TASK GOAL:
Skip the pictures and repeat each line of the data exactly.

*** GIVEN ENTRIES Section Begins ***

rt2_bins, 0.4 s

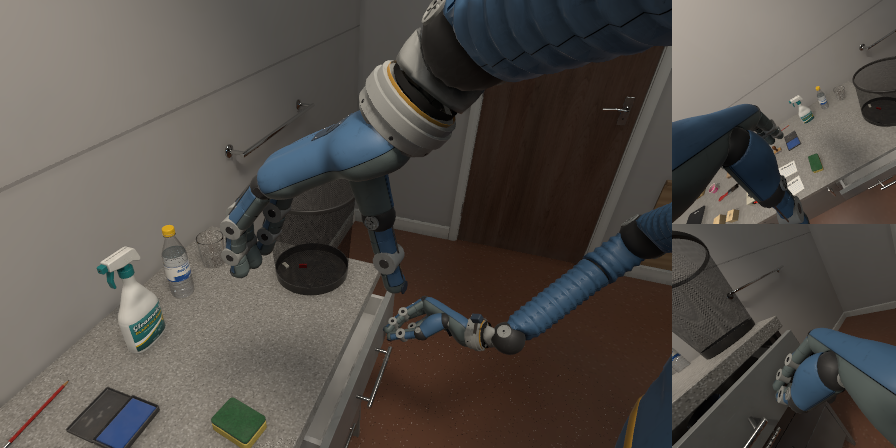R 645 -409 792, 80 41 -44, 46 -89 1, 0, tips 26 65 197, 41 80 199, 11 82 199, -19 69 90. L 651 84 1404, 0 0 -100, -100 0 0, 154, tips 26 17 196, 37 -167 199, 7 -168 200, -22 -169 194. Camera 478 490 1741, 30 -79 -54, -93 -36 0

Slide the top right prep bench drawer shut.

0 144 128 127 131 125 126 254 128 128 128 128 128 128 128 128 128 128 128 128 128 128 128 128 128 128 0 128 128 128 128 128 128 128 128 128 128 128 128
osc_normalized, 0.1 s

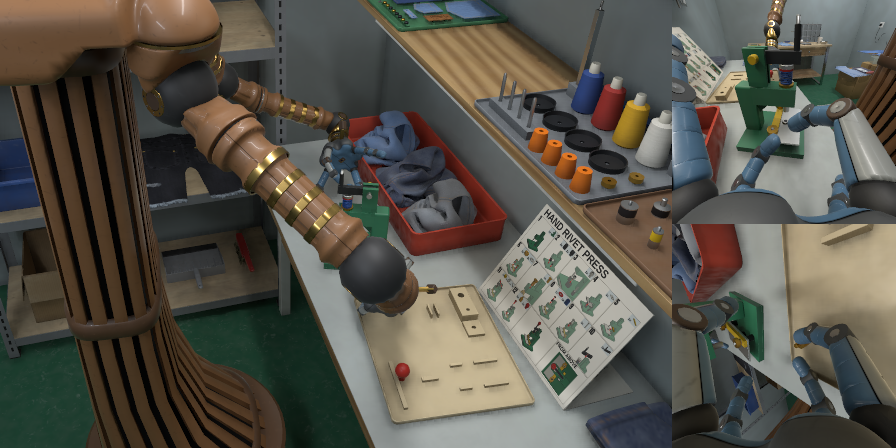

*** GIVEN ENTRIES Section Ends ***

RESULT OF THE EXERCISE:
rt2_bins, 0.4 s

R 645 -409 792, 80 41 -44, 46 -89 1, 0, tips 26 65 197, 41 80 199, 11 82 199, -19 69 90. L 651 84 1404, 0 0 -100, -100 0 0, 154, tips 26 17 196, 37 -167 199, 7 -168 200, -22 -169 194. Camera 478 490 1741, 30 -79 -54, -93 -36 0

Slide the top right prep bench drawer shut.

0 144 128 127 131 125 126 254 128 128 128 128 128 128 128 128 128 128 128 128 128 128 128 128 128 128 0 128 128 128 128 128 128 128 128 128 128 128 128
osc_normalized, 0.1 s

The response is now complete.